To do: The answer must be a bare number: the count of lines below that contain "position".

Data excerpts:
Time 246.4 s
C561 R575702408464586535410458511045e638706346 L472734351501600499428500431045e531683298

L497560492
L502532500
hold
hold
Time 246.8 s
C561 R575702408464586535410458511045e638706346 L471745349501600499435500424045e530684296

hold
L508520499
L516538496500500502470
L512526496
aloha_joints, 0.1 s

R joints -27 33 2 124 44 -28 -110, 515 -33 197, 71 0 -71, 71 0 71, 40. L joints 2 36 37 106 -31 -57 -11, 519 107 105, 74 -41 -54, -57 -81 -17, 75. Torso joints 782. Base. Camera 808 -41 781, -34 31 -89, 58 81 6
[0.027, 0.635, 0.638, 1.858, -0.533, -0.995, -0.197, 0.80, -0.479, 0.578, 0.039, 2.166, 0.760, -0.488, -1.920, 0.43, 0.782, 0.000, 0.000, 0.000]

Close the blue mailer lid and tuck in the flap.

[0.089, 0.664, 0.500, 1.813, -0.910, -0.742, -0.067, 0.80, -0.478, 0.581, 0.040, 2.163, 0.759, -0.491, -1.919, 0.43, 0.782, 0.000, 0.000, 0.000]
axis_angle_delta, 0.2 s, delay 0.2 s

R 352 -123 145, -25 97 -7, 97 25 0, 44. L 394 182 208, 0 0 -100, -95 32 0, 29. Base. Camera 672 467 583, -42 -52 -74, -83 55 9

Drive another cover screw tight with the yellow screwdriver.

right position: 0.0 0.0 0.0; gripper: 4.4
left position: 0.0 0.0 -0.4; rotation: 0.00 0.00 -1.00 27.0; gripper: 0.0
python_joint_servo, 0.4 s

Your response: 2